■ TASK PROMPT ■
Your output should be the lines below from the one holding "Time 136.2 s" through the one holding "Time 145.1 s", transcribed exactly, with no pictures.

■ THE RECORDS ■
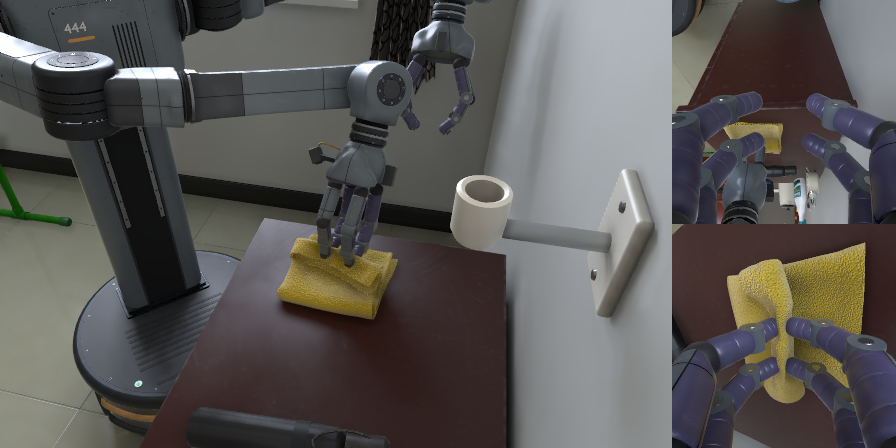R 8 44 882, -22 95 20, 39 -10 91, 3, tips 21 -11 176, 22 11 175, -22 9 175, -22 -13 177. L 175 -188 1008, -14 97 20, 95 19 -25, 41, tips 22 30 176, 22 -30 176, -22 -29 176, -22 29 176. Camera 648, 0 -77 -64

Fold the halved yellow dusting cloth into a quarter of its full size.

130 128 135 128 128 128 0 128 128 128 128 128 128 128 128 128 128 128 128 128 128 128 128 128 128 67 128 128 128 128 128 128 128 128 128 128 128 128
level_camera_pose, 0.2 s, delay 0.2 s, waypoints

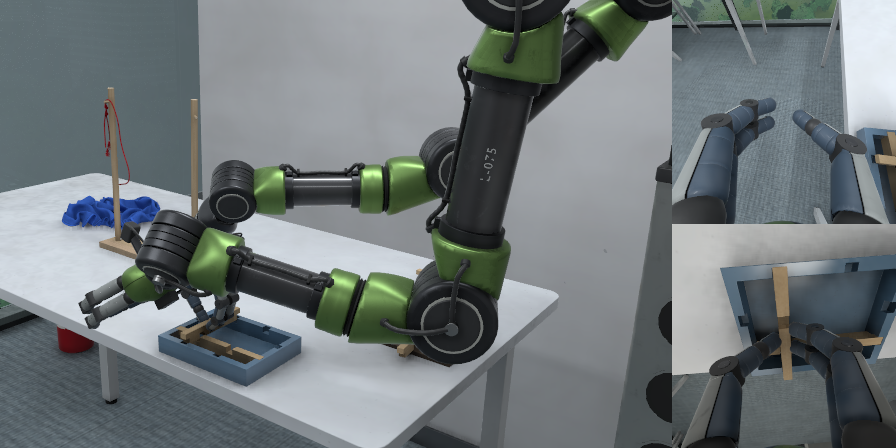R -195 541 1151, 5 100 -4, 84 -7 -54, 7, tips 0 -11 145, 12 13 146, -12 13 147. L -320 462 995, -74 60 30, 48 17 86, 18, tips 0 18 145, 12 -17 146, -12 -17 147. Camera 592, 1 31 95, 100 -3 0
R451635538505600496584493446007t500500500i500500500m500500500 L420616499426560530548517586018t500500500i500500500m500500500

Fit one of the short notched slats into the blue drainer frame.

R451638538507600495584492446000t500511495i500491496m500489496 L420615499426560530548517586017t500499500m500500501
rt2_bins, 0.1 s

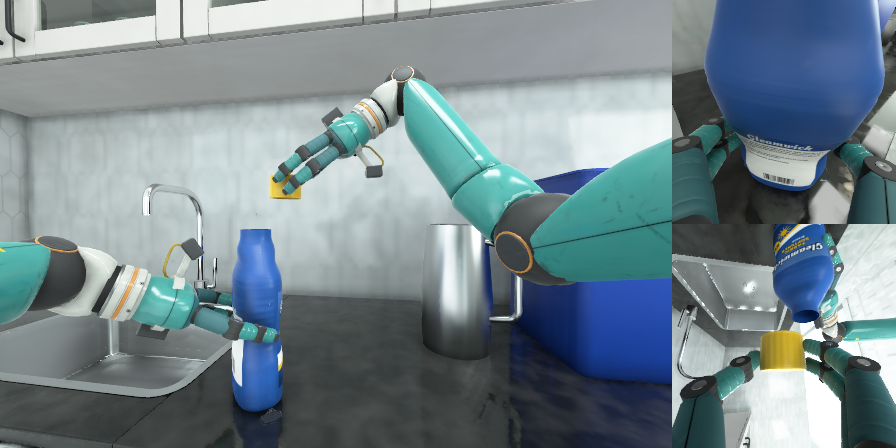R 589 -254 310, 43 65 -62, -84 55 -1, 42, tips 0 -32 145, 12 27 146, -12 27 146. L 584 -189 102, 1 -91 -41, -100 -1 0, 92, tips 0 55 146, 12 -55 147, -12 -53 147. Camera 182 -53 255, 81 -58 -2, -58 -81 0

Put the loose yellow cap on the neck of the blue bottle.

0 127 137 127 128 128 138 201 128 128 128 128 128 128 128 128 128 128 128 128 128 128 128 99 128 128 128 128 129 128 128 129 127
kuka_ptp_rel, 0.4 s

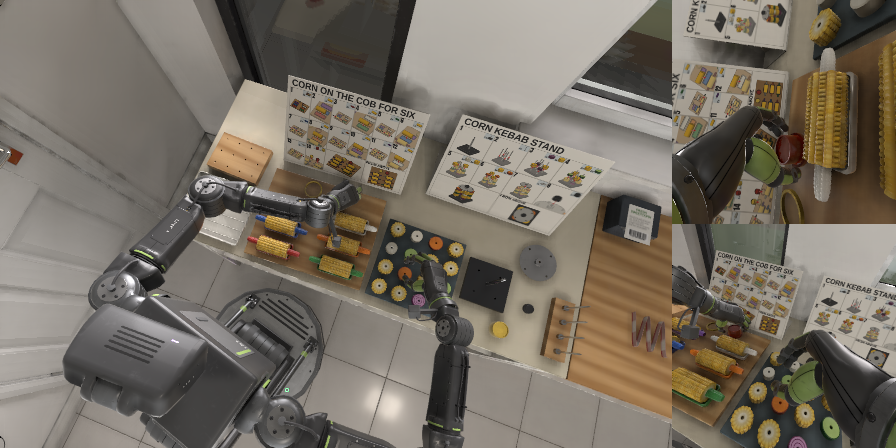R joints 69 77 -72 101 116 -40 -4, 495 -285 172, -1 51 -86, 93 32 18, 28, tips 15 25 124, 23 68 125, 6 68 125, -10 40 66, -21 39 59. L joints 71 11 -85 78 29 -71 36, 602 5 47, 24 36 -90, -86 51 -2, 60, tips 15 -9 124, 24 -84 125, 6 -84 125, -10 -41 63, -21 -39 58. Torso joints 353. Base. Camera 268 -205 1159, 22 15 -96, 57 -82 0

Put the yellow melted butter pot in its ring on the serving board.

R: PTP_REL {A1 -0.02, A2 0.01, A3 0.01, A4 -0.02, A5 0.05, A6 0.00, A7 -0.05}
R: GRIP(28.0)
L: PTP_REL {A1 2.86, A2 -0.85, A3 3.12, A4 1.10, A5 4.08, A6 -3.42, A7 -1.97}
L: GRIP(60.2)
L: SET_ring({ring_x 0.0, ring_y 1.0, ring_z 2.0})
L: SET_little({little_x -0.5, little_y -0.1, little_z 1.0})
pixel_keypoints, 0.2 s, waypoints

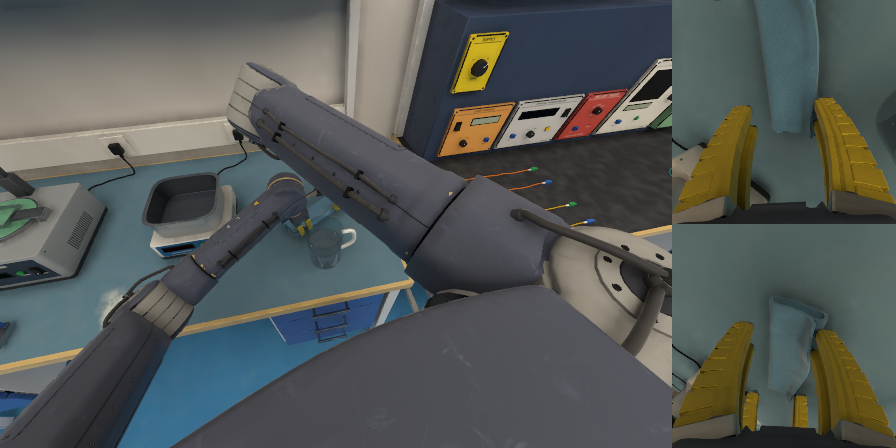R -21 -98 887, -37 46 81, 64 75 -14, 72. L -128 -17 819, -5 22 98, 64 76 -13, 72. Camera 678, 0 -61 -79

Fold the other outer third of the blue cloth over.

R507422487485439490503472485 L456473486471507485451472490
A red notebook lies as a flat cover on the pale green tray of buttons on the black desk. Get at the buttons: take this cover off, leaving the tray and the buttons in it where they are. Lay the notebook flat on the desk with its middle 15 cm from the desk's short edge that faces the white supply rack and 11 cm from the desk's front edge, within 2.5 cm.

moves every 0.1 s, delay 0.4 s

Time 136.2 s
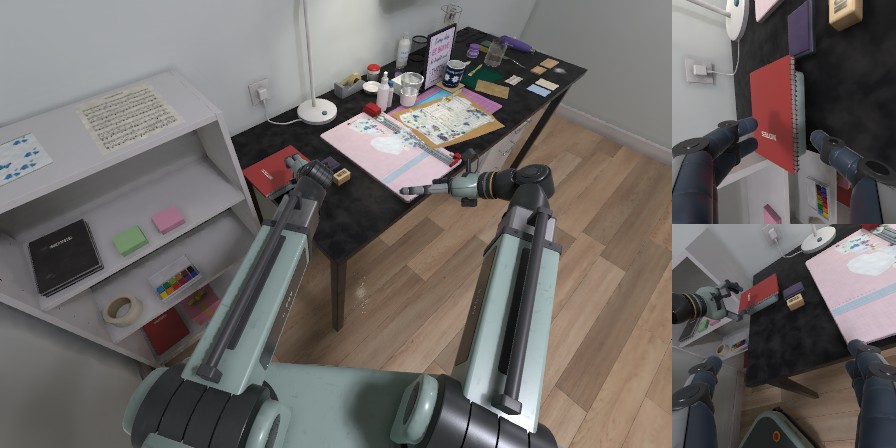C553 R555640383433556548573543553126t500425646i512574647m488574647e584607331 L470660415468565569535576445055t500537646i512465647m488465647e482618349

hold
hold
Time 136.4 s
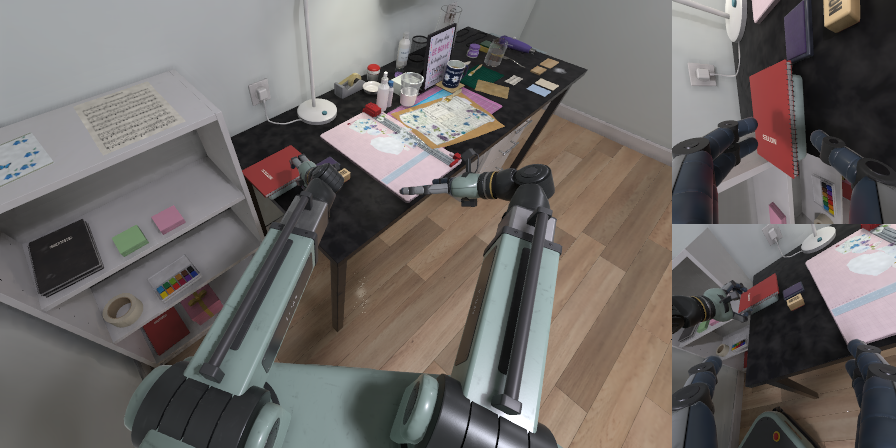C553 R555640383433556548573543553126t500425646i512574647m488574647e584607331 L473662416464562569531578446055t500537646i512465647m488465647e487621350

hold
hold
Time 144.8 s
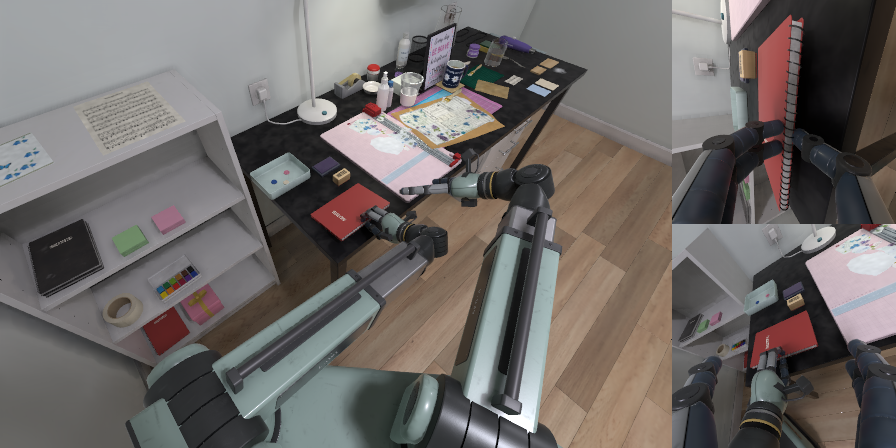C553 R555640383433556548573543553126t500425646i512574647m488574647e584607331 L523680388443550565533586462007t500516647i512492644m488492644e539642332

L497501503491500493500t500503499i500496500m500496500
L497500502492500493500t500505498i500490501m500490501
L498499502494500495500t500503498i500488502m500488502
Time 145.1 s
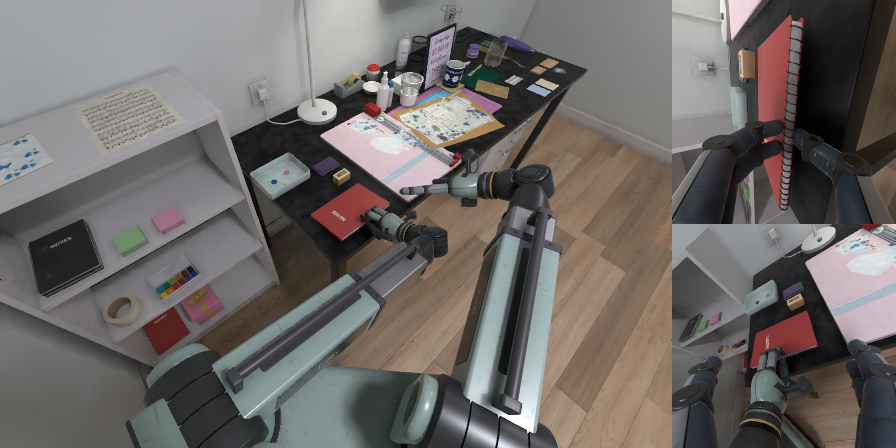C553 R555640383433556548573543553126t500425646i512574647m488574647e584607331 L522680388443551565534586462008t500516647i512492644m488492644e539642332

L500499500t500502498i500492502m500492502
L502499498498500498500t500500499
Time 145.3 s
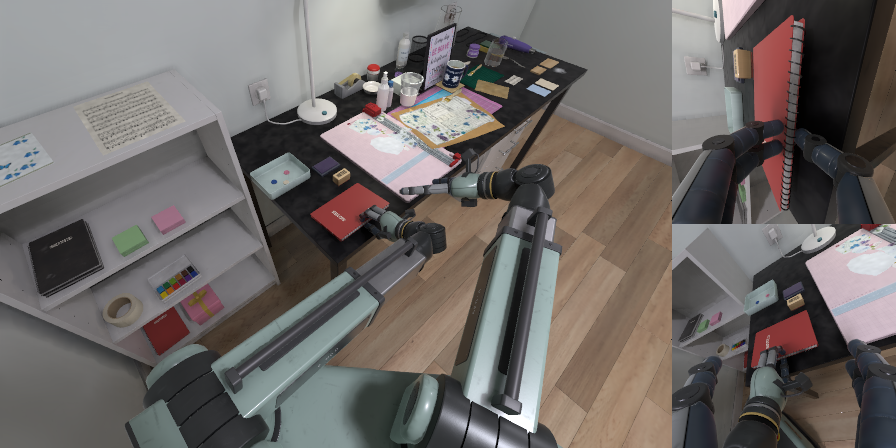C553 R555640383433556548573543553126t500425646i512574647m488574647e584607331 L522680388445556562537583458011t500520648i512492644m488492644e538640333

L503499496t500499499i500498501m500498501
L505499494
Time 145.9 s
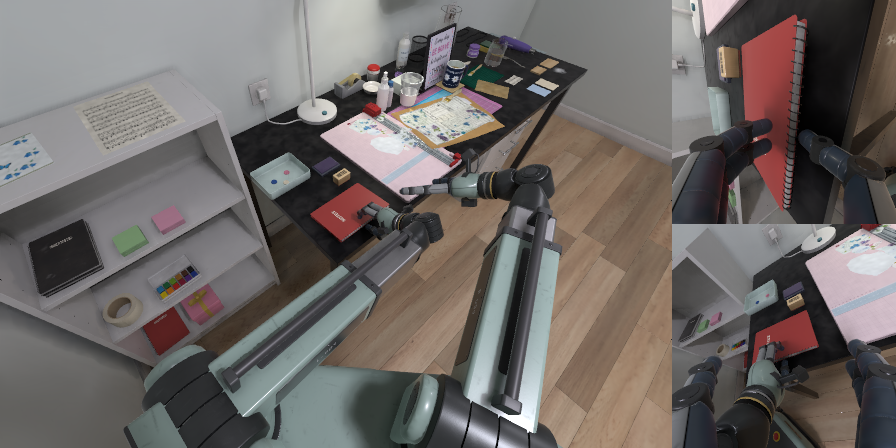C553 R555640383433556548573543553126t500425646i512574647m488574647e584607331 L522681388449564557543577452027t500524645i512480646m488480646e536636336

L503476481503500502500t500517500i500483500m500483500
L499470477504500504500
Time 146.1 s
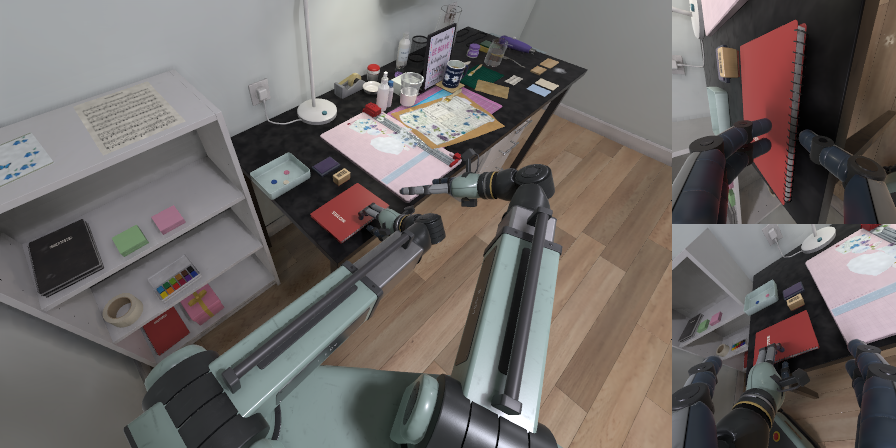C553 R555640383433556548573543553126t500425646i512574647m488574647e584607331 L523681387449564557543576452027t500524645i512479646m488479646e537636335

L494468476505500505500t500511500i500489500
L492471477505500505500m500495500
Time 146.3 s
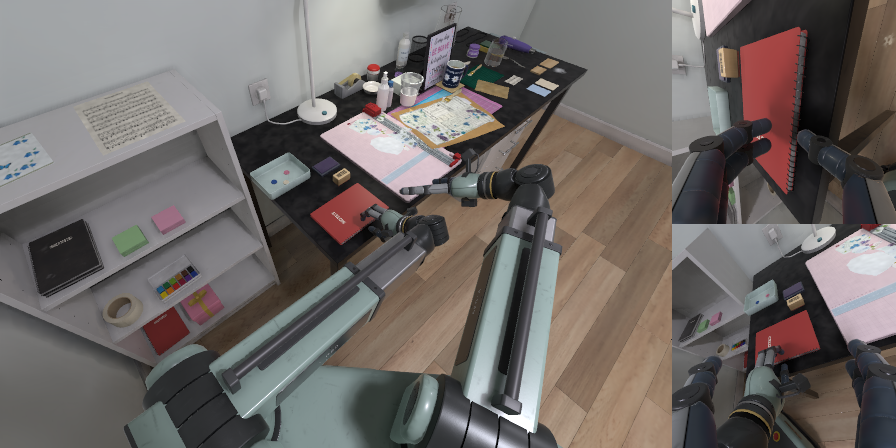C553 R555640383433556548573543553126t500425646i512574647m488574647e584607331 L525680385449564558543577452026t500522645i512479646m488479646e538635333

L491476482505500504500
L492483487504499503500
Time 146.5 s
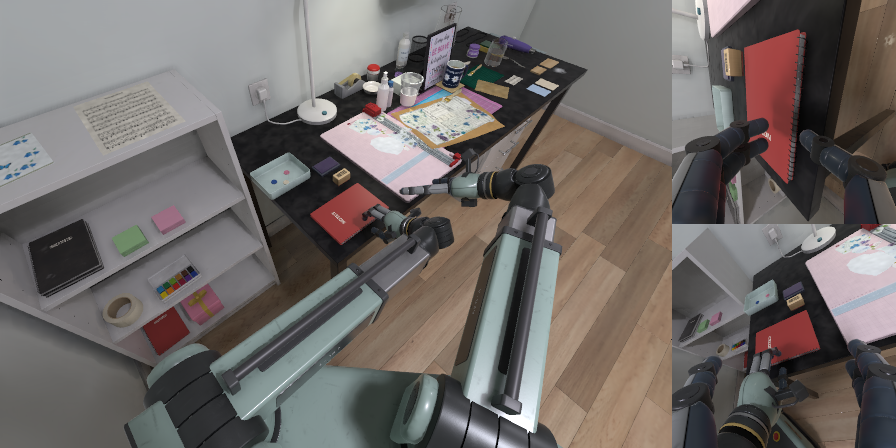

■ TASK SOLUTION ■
Time 136.2 s
C553 R555640383433556548573543553126t500425646i512574647m488574647e584607331 L470660415468565569535576445055t500537646i512465647m488465647e482618349

hold
hold
Time 136.4 s
C553 R555640383433556548573543553126t500425646i512574647m488574647e584607331 L473662416464562569531578446055t500537646i512465647m488465647e487621350

hold
hold
Time 144.8 s
C553 R555640383433556548573543553126t500425646i512574647m488574647e584607331 L523680388443550565533586462007t500516647i512492644m488492644e539642332

L497501503491500493500t500503499i500496500m500496500
L497500502492500493500t500505498i500490501m500490501
L498499502494500495500t500503498i500488502m500488502
Time 145.1 s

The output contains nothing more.